Tuesday, September 30, 2008

Better? I Don't Know

Things I guess are better in a way. I still feel like I don't belong here, I have made some acquaintances but no real connections yet. I went home this past weekend to see my friends and it seems like their worlds are just standing in place. I am happy I just have no one to talk to during the day. Maybe the few people I see in class and the ones online but that's about it. I still love my classes and I am in Student Government, I am trying to stay active so I don't have time to sit here and wonder when will I have someone to hang out with everyday. Their is one girl here that I love hanging out with but she is always busy. So that leaves me to find something to do with my time. I do homework, watch TV and go on the computer. That's what my day consits of. I sometimes have a meeting I need to go to and of course class. I just wish I could be happy all the time like I use to be. Maybe that will happen someday.

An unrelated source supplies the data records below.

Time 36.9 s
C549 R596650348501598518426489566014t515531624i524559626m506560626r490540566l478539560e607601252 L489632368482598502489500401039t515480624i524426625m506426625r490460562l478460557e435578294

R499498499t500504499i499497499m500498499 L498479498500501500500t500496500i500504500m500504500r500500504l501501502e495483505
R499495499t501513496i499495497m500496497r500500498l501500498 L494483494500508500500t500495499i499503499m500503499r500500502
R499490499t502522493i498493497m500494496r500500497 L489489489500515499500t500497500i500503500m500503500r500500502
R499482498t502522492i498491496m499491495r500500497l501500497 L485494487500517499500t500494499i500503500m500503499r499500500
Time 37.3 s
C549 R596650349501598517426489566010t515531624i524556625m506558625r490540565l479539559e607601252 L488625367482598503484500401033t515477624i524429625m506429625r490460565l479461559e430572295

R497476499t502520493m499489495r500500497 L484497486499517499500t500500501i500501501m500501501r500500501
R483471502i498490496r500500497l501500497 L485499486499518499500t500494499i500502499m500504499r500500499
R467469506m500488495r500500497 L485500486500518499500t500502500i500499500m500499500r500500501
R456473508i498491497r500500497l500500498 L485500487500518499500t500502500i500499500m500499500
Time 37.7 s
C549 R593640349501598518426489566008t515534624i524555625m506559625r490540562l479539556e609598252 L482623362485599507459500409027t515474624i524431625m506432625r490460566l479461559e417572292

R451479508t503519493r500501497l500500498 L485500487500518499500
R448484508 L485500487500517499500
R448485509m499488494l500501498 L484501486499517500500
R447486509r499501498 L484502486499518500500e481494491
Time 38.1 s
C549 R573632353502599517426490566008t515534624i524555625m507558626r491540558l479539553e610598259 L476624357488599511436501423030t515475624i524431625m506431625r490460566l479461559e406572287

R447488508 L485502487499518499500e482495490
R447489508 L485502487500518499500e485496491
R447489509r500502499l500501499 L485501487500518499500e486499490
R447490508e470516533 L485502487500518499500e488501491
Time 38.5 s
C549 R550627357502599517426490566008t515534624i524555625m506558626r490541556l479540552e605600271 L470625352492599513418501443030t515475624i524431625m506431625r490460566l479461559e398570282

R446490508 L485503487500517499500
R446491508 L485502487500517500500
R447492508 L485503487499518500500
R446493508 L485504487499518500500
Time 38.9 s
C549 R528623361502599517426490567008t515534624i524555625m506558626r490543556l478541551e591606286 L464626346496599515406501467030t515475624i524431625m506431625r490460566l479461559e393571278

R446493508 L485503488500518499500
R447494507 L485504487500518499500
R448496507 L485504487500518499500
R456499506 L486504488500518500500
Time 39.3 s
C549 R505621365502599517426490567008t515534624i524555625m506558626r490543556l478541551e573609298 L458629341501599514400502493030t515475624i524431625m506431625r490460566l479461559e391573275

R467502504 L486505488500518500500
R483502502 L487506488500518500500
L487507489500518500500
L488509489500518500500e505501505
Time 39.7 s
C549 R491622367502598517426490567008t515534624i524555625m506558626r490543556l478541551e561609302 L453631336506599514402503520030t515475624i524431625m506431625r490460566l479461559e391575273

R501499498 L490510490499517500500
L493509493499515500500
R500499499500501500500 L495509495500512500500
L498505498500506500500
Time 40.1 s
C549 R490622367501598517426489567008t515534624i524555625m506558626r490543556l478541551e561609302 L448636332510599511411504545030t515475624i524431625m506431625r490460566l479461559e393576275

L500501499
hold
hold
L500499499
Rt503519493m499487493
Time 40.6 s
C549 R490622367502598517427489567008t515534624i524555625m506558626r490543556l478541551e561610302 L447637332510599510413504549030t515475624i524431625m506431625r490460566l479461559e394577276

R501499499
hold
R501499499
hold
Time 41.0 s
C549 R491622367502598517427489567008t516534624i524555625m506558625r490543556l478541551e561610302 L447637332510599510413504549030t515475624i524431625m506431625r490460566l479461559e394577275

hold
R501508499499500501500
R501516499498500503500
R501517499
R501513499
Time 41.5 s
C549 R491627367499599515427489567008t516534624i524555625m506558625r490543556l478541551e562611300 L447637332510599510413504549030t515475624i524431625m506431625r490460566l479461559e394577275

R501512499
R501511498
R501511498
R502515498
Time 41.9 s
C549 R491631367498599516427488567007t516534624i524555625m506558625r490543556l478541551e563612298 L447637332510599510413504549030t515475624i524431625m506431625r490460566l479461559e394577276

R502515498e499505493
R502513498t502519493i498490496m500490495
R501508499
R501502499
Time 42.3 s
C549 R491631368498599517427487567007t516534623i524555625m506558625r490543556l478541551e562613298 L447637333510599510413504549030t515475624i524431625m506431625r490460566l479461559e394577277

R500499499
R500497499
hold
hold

Tuesday, September 23, 2008

I dont know what to do

I am sitting here in my room. No one has bothered to knock on my door to ask me hey want to go to dinner or what are you up to? I don't think that I should have to out myself out there just to be shot down. I can't stand it! Today for the first time in awhile I actually ate lunch with another human bean. I could not remember for the life of me when I last did that. If I told you I have having an awsome time here at college I would have to say as of now no I am not having fun. I like my classes they are super fun but other then that I have nothing else to look forward to during the day I go to class, come back to my room and sit on the computer. I would love to go out and make friends but thats not who I am. I am shy and I don't want to be shot down when I put myslef out there. I am afraid of oh what if they don't like me? I really don't know what to do and I would love to go back home.

Sunday, September 21, 2008

This is my room

I made a video of what my room looks like. It was easier then tons of pictures. Enjoy!



Friday, September 12, 2008

Better Friends not Roommates

Everything was going well...Well no it was not. I am moving out of my current room on Monday. Me and my roommate do not get along living together. We have totally different personalities, morals and everything else. We are better being friends if that is possible. She is not a bad person she is very nice but we just don't click. So I have been under the stress of should I move out or should I stay and things were not getting better so I put the ball in motion. I know I should have told her first before I went and talked to the Residence Director but I didn't. So she said that we could switch but there is a room freeze right now because that is what they do every year at this time to make sure everyone has a room. So Monday is when we can do it and I just want to get it done. I am moving just next door and I am friends with the girls there and one of them is better friends with my roommate so it is going to be alright.

Other then that little bump I am doing alright. I miss my friends and my bed and my animals but I did see them last week and that was good. My friends seem to be falling apart without me which is a let down because things are going on and I am not there to help them sort them out. A good thing is that they will learn to cope and deal with the problems when I am not there.

My homework load is not as bad as I thought it would be *knocks on wood* I have learned how to use my time and I know when to get things done. I think I am doing alright.

I still have not been to church while I have been here. I went on Sunday back home but that is the first time I went in bout a month. I would like to go but I need a ride. My friend said that she would go to church with me in a few weeks and she has a car so that is good. But I don't want to wait two weeks. We will see what happens.

Friday, September 5, 2008

High Rise Life is HOT!

I have been here for 15 days. So in 15 days I have not seen my friends, parents, pets, my bed..and other things that have to do with Scotia. Somethings I have learned is that climbing 4 flight of stairs to get to the 3rd floor sucks! Climbing hills to get to every class means leaving my room about 20mins or earlier to get there on time. The food here is good. I enjoy eating salad as a part of my meal every single day. My classes are really not diffucult at all. I do some homework but I don't really have alot. I love my floor, the people on my floor are cool. My roomate and I are toatally diffrent but we have somethings in common.

I got a job in the our Hall being a Night Host. This means a few time a week I sit and watch the front desk from 11:45 pm-3 am. We keep the hall safe while you sleep. That means some money on my pocket. HE HE HE.

Oh yeah and my title means I live on the third floor of a concret building. No AC, it is hot..thats all I have to say.